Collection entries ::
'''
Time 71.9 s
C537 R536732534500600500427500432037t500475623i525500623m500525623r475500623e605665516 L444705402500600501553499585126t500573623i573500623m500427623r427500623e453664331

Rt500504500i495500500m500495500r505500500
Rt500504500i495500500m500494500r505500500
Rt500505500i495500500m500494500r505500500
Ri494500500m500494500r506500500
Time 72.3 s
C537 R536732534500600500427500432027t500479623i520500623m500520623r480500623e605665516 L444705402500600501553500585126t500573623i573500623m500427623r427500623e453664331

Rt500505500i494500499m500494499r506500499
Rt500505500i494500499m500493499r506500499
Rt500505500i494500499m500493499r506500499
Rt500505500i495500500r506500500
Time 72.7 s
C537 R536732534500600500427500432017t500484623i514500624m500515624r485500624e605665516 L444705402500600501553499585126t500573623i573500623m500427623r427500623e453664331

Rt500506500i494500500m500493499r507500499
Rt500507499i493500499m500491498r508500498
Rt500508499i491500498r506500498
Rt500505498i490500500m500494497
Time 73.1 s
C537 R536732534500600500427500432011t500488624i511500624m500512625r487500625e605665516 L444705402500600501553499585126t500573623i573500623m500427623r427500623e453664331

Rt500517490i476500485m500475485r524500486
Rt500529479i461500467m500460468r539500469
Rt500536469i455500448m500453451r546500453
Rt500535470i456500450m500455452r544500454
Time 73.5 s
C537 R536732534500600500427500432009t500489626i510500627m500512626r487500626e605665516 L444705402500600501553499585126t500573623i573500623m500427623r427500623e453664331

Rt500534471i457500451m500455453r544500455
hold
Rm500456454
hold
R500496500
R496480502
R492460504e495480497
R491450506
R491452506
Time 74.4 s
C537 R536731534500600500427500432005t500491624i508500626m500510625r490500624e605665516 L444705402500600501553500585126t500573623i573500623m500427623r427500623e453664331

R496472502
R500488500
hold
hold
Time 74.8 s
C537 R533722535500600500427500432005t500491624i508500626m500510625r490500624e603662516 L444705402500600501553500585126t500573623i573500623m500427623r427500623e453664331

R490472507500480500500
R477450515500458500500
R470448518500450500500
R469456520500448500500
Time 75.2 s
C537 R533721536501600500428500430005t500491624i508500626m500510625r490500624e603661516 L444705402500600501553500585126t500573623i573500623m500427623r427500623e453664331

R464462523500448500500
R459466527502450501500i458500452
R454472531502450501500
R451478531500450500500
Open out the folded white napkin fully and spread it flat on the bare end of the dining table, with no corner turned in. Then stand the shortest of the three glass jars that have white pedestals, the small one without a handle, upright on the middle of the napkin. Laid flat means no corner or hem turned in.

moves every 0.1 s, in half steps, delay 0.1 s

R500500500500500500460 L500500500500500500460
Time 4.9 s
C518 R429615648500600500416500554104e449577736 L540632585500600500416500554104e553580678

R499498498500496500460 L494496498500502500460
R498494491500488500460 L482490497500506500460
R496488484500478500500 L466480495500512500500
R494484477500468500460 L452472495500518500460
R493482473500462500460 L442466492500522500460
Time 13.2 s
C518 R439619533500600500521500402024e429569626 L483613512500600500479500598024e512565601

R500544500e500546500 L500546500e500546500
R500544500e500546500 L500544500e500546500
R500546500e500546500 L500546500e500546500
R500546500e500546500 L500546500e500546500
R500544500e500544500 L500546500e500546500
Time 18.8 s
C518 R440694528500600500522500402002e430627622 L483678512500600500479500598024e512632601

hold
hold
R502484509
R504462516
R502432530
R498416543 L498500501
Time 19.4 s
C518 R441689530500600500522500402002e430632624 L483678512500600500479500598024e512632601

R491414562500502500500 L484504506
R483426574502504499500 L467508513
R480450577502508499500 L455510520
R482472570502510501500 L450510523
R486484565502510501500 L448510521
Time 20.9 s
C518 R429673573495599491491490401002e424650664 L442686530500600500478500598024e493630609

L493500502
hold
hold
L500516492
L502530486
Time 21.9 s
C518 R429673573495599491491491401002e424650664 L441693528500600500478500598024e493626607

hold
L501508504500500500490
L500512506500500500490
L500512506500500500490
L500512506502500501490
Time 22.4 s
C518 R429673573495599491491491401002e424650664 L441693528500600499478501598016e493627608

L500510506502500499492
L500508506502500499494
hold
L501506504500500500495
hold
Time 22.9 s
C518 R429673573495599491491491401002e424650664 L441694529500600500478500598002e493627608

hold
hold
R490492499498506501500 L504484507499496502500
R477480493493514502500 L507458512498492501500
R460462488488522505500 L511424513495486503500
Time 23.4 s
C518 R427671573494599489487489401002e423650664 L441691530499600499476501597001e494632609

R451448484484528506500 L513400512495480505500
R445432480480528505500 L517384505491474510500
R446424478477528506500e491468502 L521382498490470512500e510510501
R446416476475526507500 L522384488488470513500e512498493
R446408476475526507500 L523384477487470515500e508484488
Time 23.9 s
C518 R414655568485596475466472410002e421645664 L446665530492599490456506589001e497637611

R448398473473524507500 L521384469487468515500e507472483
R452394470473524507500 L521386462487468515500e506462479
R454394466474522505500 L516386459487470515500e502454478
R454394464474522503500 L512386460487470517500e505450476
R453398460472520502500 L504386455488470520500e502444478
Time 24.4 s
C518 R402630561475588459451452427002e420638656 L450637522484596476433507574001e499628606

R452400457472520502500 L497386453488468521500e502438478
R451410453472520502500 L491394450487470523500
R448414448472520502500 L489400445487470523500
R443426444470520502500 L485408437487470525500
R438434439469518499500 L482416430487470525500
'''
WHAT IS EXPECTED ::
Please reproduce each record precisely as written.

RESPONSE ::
Time 71.9 s
C537 R536732534500600500427500432037t500475623i525500623m500525623r475500623e605665516 L444705402500600501553499585126t500573623i573500623m500427623r427500623e453664331

Rt500504500i495500500m500495500r505500500
Rt500504500i495500500m500494500r505500500
Rt500505500i495500500m500494500r505500500
Ri494500500m500494500r506500500
Time 72.3 s
C537 R536732534500600500427500432027t500479623i520500623m500520623r480500623e605665516 L444705402500600501553500585126t500573623i573500623m500427623r427500623e453664331

Rt500505500i494500499m500494499r506500499
Rt500505500i494500499m500493499r506500499
Rt500505500i494500499m500493499r506500499
Rt500505500i495500500r506500500
Time 72.7 s
C537 R536732534500600500427500432017t500484623i514500624m500515624r485500624e605665516 L444705402500600501553499585126t500573623i573500623m500427623r427500623e453664331

Rt500506500i494500500m500493499r507500499
Rt500507499i493500499m500491498r508500498
Rt500508499i491500498r506500498
Rt500505498i490500500m500494497
Time 73.1 s
C537 R536732534500600500427500432011t500488624i511500624m500512625r487500625e605665516 L444705402500600501553499585126t500573623i573500623m500427623r427500623e453664331

Rt500517490i476500485m500475485r524500486
Rt500529479i461500467m500460468r539500469
Rt500536469i455500448m500453451r546500453
Rt500535470i456500450m500455452r544500454
Time 73.5 s
C537 R536732534500600500427500432009t500489626i510500627m500512626r487500626e605665516 L444705402500600501553499585126t500573623i573500623m500427623r427500623e453664331

Rt500534471i457500451m500455453r544500455
hold
Rm500456454
hold
R500496500
R496480502
R492460504e495480497
R491450506
R491452506
Time 74.4 s
C537 R536731534500600500427500432005t500491624i508500626m500510625r490500624e605665516 L444705402500600501553500585126t500573623i573500623m500427623r427500623e453664331

R496472502
R500488500
hold
hold
Time 74.8 s
C537 R533722535500600500427500432005t500491624i508500626m500510625r490500624e603662516 L444705402500600501553500585126t500573623i573500623m500427623r427500623e453664331

R490472507500480500500
R477450515500458500500
R470448518500450500500
R469456520500448500500
Time 75.2 s
C537 R533721536501600500428500430005t500491624i508500626m500510625r490500624e603661516 L444705402500600501553500585126t500573623i573500623m500427623r427500623e453664331

R464462523500448500500
R459466527502450501500i458500452
R454472531502450501500
R451478531500450500500
Open out the folded white napkin fully and spread it flat on the bare end of the dining table, with no corner turned in. Then stand the shortest of the three glass jars that have white pedestals, the small one without a handle, upright on the middle of the napkin. Laid flat means no corner or hem turned in.

moves every 0.1 s, in half steps, delay 0.1 s

R500500500500500500460 L500500500500500500460
Time 4.9 s
C518 R429615648500600500416500554104e449577736 L540632585500600500416500554104e553580678

R499498498500496500460 L494496498500502500460
R498494491500488500460 L482490497500506500460
R496488484500478500500 L466480495500512500500
R494484477500468500460 L452472495500518500460
R493482473500462500460 L442466492500522500460
Time 13.2 s
C518 R439619533500600500521500402024e429569626 L483613512500600500479500598024e512565601

R500544500e500546500 L500546500e500546500
R500544500e500546500 L500544500e500546500
R500546500e500546500 L500546500e500546500
R500546500e500546500 L500546500e500546500
R500544500e500544500 L500546500e500546500
Time 18.8 s
C518 R440694528500600500522500402002e430627622 L483678512500600500479500598024e512632601

hold
hold
R502484509
R504462516
R502432530
R498416543 L498500501
Time 19.4 s
C518 R441689530500600500522500402002e430632624 L483678512500600500479500598024e512632601

R491414562500502500500 L484504506
R483426574502504499500 L467508513
R480450577502508499500 L455510520
R482472570502510501500 L450510523
R486484565502510501500 L448510521
Time 20.9 s
C518 R429673573495599491491490401002e424650664 L442686530500600500478500598024e493630609

L493500502
hold
hold
L500516492
L502530486
Time 21.9 s
C518 R429673573495599491491491401002e424650664 L441693528500600500478500598024e493626607

hold
L501508504500500500490
L500512506500500500490
L500512506500500500490
L500512506502500501490
Time 22.4 s
C518 R429673573495599491491491401002e424650664 L441693528500600499478501598016e493627608

L500510506502500499492
L500508506502500499494
hold
L501506504500500500495
hold
Time 22.9 s
C518 R429673573495599491491491401002e424650664 L441694529500600500478500598002e493627608

hold
hold
R490492499498506501500 L504484507499496502500
R477480493493514502500 L507458512498492501500
R460462488488522505500 L511424513495486503500
Time 23.4 s
C518 R427671573494599489487489401002e423650664 L441691530499600499476501597001e494632609

R451448484484528506500 L513400512495480505500
R445432480480528505500 L517384505491474510500
R446424478477528506500e491468502 L521382498490470512500e510510501
R446416476475526507500 L522384488488470513500e512498493
R446408476475526507500 L523384477487470515500e508484488
Time 23.9 s
C518 R414655568485596475466472410002e421645664 L446665530492599490456506589001e497637611

R448398473473524507500 L521384469487468515500e507472483
R452394470473524507500 L521386462487468515500e506462479
R454394466474522505500 L516386459487470515500e502454478
R454394464474522503500 L512386460487470517500e505450476
R453398460472520502500 L504386455488470520500e502444478
Time 24.4 s
C518 R402630561475588459451452427002e420638656 L450637522484596476433507574001e499628606

R452400457472520502500 L497386453488468521500e502438478
R451410453472520502500 L491394450487470523500
R448414448472520502500 L489400445487470523500
R443426444470520502500 L485408437487470525500
R438434439469518499500 L482416430487470525500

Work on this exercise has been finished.